8. Mergulhe o equipamento de gel de agarose (bandeja de gel, pente e tanque de gel) para purificar os produtos amplificados de PCR2 com HCl 0,1 N durante 10 minutos antes de preparar o gel. Enxague 4 vezes com água da torneira e uma vez com água purificada.
9. Prepare um gel de agarose a 2% contendo corante SYBR Safe para purificar os produtos amplificados do PCR2. Use pentes grandes e deixe bastante espaço entre as amostras. O PCR2 amplifica a cassete gRNA e adiciona adaptadores Illumina TruSeq com índices i5 e i7.
10. Prepare reações PCR2 (não adicione ainda o produto do PCR1 como template).

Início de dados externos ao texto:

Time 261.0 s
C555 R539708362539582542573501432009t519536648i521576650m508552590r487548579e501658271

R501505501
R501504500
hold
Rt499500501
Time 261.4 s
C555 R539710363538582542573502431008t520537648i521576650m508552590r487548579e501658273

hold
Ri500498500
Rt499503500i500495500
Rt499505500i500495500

Prepare controles sem template conforme desejado.
11. Execute a reação completa de PCR2 no gel de agarose a 2% preparado a baixa voltagem (execução de 1,5 a 2 horas). Visualize o produto de PCR num transiluminador de luz azul, o tamanho esperado do produto é de aproximadamente 200 bp. Podem ser visíveis várias bandas; é importante separar bem as bandas.
12. Corte a banda de 200 bp com uma nova lâmina de barbear e transfira a fatia de gel para um tubo de 1,5 ml.
13. Purifique o DNA de uma fatia de gel de agarose utilizando um kit de extração de gel. Recomendamos repetir cada etapa de ligação duas vezes e incluir lavagens intermédias com o tampão de ligação se os volumes de ligação forem grandes. Também recomendamos uma eluição dupla para maximizar o rendimento.
14. Armazene o DNA purificado por gel num tubo de baixa adesão de 1,5 ml.
15. Quantificar DNA no fluorómetro Qubit.

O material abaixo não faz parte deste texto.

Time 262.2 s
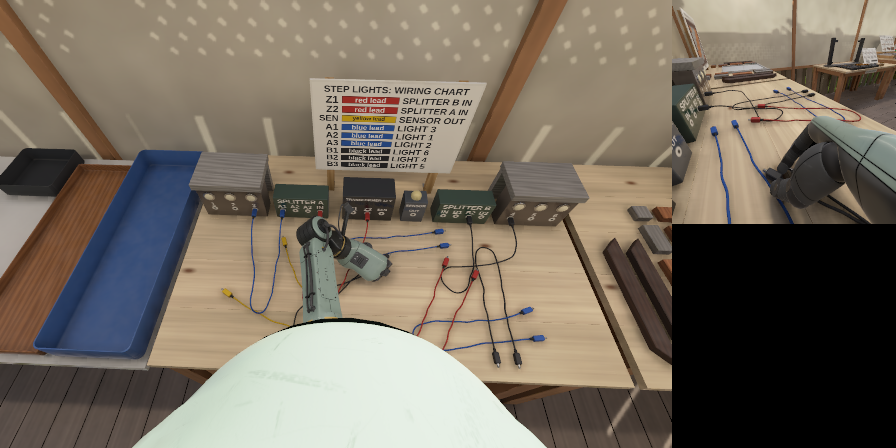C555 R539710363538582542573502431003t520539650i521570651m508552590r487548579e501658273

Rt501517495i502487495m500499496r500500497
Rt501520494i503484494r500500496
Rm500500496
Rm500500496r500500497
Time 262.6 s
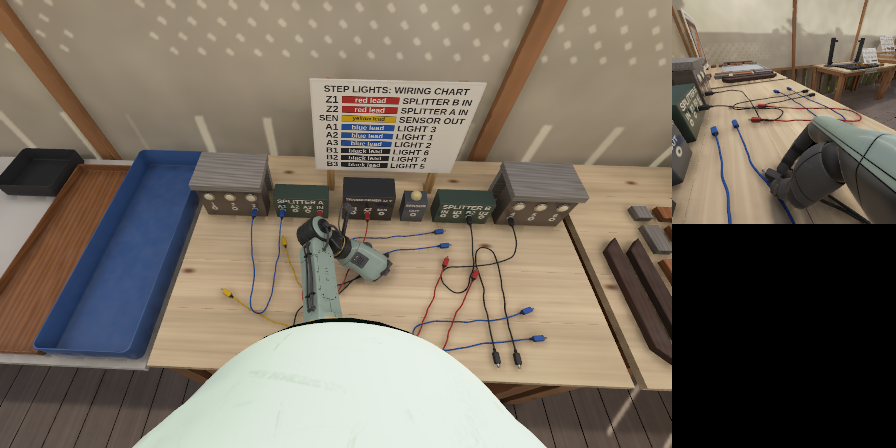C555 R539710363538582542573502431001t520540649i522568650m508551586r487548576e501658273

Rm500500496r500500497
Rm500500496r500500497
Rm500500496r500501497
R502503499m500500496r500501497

Sequenciação de Nova Geração

1. Devido a diferenças nos requisitos de submissão de amostras e nos controlos de qualidade aplicados por instalações e fornecedores de sequenciação de nova geração, apenas fornecemos recomendações gerais nesta secção.
2. As bibliotecas de sequenciação podem agora ser agrupadas. O grau de multiplexação depende da profundidade de leitura desejada por amostra. Para rastreios de dropout, recomendamos ler cada amostra com uma cobertura de biblioteca de 200 vezes e 500 vezes para amostras T0, para garantir robustez durante a análise de dados devido à ausência de réplicas independentes em T0. Para rastreios de seleção positiva forte que visam a identificação de gRNAs enriquecidos, uma cobertura de 50 vezes pode ser suficiente.
3. Sequenciação em Illumina HiSeq2500 ou NextSeq550 com primers standard para indexação dupla.

Referência:

1. Mair B, Aregger M, Tong A H Y, et al. Um Método para Mapear a Essencialidade de Genes em Células-Tronco Pluripotentes Humanas através de Ecrãs CRISPR em Escala Genómica com Cas9 Induzível[J]. Genes e Genomas Essenciais: Métodos e Protocolos, 2022: 1-27.